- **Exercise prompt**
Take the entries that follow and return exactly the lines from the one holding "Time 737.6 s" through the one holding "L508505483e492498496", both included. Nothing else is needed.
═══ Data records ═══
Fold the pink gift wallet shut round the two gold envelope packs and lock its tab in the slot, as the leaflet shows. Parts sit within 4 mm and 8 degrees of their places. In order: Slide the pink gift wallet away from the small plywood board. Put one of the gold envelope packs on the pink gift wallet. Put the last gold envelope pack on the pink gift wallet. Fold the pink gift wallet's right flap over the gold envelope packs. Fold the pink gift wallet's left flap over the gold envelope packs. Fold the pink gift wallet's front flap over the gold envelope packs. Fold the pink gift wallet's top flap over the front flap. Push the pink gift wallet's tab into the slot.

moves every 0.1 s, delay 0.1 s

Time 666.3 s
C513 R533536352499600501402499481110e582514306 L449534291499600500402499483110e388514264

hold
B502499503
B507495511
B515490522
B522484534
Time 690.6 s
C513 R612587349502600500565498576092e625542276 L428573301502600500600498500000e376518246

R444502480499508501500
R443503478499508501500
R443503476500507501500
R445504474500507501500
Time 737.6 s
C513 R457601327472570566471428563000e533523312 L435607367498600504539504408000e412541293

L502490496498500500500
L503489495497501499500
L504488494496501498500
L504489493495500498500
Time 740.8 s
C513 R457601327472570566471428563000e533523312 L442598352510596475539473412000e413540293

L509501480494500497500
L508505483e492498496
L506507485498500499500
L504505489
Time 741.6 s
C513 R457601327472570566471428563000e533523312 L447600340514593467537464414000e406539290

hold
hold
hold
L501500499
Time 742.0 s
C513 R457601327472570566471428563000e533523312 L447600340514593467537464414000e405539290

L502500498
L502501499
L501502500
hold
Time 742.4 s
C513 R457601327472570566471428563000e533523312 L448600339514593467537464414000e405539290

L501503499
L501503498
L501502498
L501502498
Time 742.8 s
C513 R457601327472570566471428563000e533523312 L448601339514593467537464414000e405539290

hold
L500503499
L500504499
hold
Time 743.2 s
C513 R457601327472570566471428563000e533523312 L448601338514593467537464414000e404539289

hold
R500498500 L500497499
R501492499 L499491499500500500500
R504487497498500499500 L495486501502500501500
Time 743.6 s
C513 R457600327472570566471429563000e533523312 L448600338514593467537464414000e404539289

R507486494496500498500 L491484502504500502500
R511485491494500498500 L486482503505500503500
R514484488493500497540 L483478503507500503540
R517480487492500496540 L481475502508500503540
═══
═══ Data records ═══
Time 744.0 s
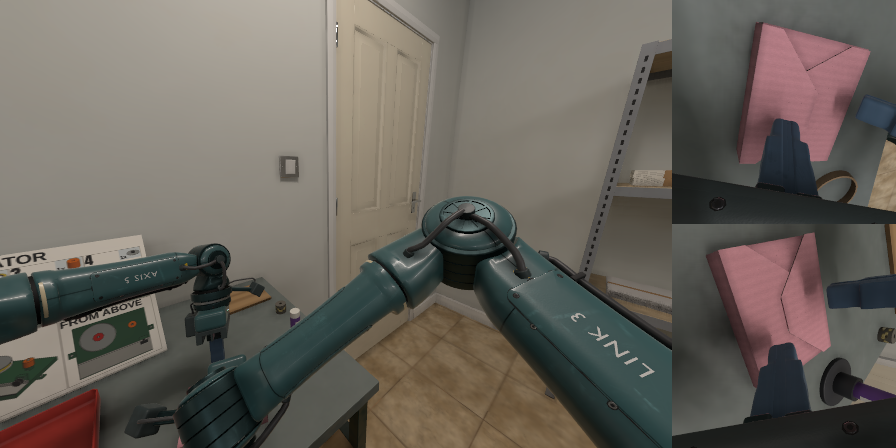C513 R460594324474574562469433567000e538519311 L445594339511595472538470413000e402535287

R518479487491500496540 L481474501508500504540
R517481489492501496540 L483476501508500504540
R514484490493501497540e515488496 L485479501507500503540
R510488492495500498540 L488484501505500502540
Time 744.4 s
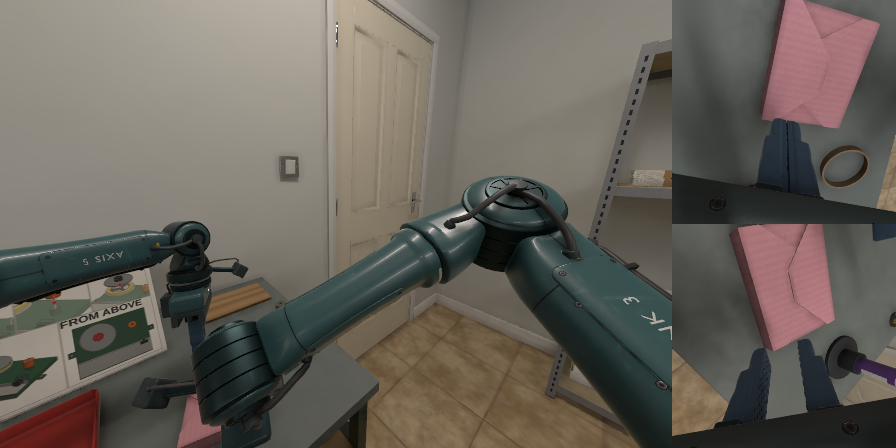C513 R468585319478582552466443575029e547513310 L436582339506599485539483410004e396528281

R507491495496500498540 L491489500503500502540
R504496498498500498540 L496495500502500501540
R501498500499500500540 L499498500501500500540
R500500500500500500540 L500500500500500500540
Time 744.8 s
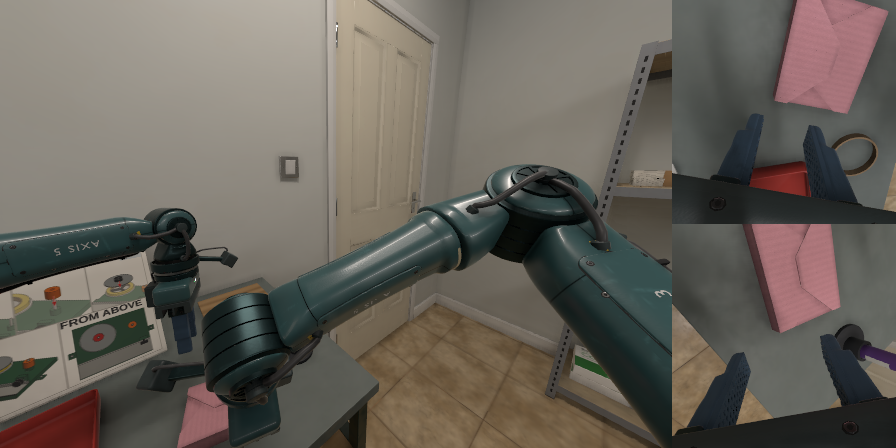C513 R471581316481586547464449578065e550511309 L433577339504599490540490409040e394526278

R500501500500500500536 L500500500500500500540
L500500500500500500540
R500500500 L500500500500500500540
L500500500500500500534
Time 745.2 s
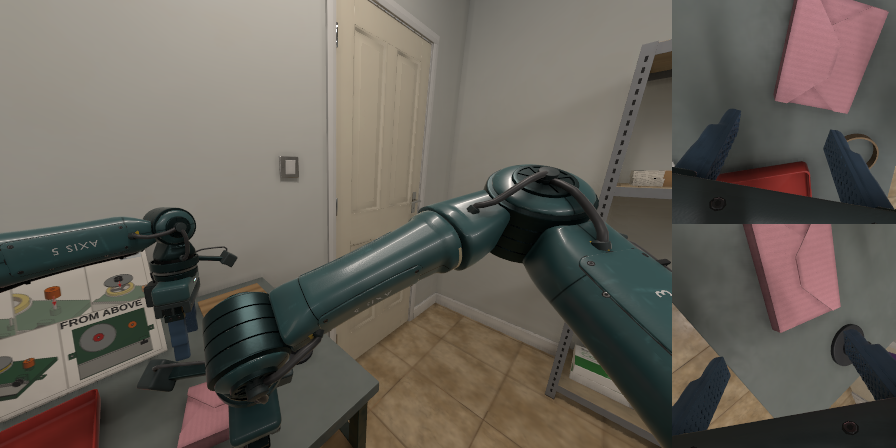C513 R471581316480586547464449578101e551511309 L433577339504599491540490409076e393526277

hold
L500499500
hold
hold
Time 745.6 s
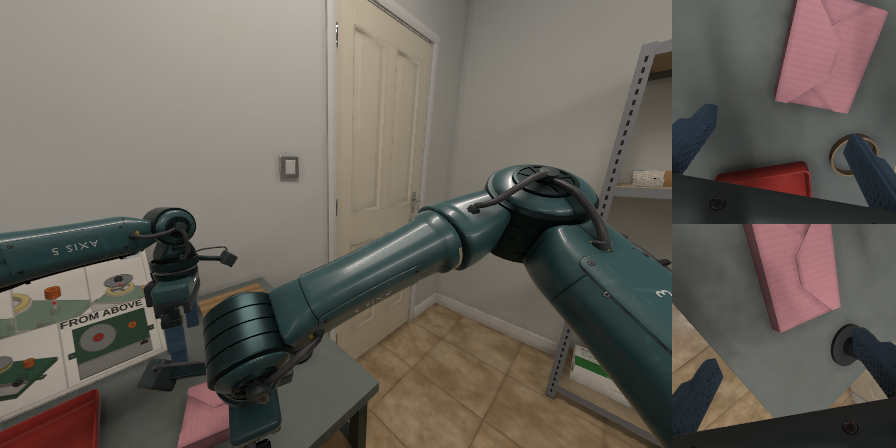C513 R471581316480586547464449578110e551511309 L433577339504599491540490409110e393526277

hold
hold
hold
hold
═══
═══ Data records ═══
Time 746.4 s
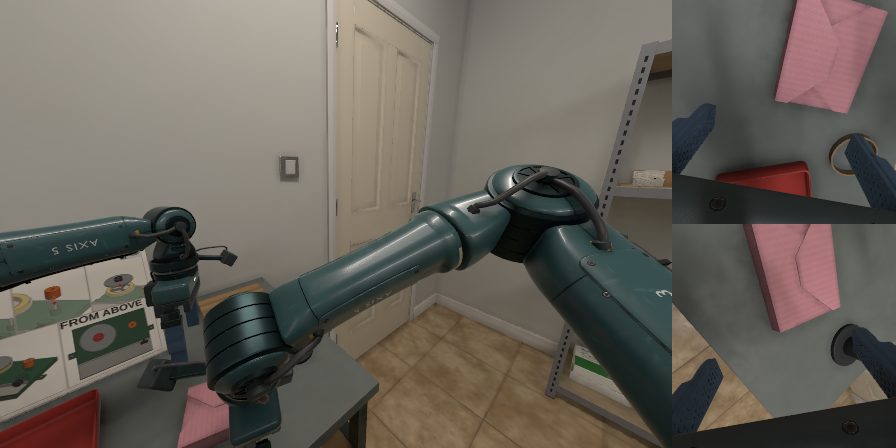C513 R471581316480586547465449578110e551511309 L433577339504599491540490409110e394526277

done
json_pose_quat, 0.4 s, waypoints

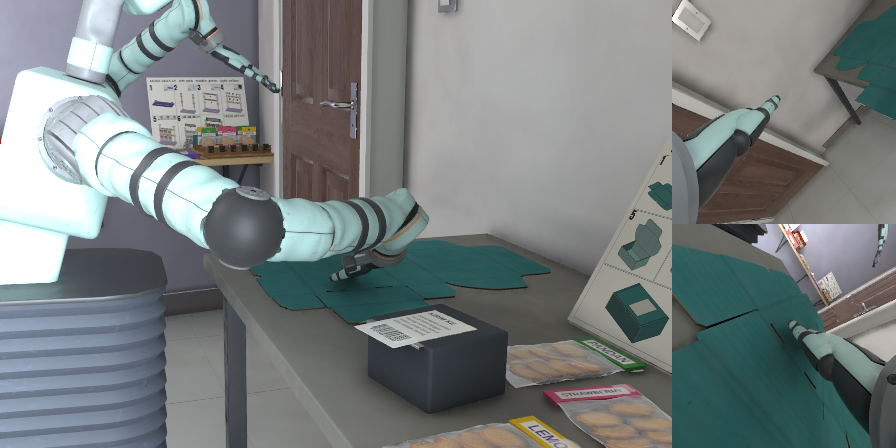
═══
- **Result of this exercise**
Time 737.6 s
C513 R457601327472570566471428563000e533523312 L435607367498600504539504408000e412541293

L502490496498500500500
L503489495497501499500
L504488494496501498500
L504489493495500498500
Time 740.8 s
C513 R457601327472570566471428563000e533523312 L442598352510596475539473412000e413540293

L509501480494500497500
L508505483e492498496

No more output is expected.